Bank Repossessions Reach 1,000,000

From Finance, Insurance and Real Estate News:

The number of bank repossessions of homes this year could top one million despite tens of billions of federal dollars that have been spent to keep people from losing their homes. That’s the report from RealtyTrac Inc., which publishes the nation’s largest database of foreclosure, auction, and bank-owned homes.

RealtyTrac’s Midyear 2010 U.S. Foreclosure Market Report, issued in July, shows 1,961,894 foreclosure filings — default notices, auction sale notices and bank repossessions — were reported on 1,654,634 U.S. properties in the first six months of 2010. This is down 5 percent from the previous six months but an 8 percent increase in total properties from the first six months of 2009.

One in 78 housing units in the U.S. received at least one foreclosure filing in the first half of the year, according to RealtyTrac. Of the 1.2 million homeowners who have gone into the Obama administration’s $75 billion mortgage assistance program, approximately one-third have dropped out.

“The midyear numbers put us on pace to exceed three million properties with foreclosure filings by the end of the year, and more than one million bank repossessions,” said RealtyTrac chief executive James J. Saccacio. “The roller coaster pattern of foreclosure activity over the past 12 months demonstrates that while the foreclosure problem is being managed on the surface, a massive number of distressed properties and underwater loans continue to sit just below the surface, threatening the fragile stability of the housing market.”

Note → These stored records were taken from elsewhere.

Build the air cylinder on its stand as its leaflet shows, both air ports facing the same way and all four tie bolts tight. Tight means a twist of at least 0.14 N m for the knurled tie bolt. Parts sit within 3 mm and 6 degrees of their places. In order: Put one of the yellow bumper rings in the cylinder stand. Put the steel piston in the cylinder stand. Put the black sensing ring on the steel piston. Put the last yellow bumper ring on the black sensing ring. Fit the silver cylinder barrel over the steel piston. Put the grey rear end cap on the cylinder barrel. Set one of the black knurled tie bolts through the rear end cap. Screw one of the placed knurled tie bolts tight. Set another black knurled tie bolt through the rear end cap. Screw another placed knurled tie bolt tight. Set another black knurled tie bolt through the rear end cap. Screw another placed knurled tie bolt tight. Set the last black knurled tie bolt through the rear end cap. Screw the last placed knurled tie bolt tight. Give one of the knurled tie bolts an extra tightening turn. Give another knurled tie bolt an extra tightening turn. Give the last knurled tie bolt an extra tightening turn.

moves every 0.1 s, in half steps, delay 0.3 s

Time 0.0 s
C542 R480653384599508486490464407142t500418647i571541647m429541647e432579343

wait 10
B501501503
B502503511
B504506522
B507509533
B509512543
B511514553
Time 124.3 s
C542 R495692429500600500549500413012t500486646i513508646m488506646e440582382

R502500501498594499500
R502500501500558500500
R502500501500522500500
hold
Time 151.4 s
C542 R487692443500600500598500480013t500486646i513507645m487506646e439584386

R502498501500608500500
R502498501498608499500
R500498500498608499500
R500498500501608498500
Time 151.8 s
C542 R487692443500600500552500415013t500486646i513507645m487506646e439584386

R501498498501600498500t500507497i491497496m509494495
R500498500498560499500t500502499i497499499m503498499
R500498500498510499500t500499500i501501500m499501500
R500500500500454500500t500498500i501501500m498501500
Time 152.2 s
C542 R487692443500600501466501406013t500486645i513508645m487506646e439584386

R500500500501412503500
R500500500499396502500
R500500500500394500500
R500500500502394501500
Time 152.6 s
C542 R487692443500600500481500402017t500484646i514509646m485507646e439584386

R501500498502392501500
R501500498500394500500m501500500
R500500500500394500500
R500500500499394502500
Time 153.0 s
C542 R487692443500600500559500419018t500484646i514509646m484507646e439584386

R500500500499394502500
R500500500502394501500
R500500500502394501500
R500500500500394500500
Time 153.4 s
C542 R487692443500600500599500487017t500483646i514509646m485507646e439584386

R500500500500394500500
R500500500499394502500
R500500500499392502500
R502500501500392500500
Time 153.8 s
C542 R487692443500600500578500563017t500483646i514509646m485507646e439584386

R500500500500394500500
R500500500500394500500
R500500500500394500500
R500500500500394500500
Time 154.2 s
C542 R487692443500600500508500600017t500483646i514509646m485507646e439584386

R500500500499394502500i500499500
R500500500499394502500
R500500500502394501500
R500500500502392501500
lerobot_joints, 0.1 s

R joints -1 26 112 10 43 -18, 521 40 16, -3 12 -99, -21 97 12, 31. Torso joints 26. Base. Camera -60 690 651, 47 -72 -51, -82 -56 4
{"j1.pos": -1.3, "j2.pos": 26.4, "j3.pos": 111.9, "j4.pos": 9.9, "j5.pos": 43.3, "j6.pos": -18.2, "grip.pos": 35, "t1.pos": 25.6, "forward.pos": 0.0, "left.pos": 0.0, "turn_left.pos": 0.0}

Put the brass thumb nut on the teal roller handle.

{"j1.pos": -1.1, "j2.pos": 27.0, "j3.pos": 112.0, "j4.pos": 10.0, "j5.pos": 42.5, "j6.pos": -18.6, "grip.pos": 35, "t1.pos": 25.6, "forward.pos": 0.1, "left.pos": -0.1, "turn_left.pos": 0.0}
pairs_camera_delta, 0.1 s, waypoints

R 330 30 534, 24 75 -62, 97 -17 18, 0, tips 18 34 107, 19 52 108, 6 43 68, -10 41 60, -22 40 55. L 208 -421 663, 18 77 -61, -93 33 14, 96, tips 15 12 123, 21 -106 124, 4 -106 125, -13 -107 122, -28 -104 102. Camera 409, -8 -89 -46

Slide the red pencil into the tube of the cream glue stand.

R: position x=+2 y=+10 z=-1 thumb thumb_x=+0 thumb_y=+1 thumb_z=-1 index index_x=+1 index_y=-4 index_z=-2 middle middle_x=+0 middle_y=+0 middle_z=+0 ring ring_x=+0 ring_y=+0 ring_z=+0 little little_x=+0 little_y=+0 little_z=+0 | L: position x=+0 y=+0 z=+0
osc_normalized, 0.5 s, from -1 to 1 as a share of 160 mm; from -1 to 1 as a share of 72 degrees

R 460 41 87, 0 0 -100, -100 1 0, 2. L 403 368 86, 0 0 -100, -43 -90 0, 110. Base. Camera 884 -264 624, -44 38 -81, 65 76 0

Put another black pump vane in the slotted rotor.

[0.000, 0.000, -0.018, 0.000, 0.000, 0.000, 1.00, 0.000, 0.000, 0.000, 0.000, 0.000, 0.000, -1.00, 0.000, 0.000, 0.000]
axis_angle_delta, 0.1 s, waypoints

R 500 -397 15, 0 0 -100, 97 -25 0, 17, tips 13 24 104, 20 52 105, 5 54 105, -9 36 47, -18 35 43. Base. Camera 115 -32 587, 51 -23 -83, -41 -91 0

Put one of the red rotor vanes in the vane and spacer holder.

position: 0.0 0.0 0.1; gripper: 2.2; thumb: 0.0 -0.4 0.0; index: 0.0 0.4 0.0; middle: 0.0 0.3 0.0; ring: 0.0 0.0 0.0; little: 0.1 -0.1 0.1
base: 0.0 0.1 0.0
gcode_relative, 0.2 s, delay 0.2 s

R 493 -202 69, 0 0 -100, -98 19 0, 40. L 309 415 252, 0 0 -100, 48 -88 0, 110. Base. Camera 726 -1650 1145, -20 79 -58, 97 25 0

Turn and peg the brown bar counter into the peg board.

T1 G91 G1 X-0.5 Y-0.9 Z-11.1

Areas where housing prices shot up highest during the real estate boom are being hit hardest in the bust. Nevada, Arizona and Florida have the highest foreclosure rates (percent of homes in foreclosure), and California, Florida and Arizona have the highest numbers of foreclosures.

Experts are not seeing any relief anytime soon. The key problem is not just unemployment but a crash in property values that makes it less likely home owners will do everything possible to keep their houses, including renting out. Many people are cutting their losses and moving on with what cash they can rather than continue dumping money into a pit that they will never be able to resell.

Of course people thinking that their house was an investment and not a place to live was how we got into this mess in the first place.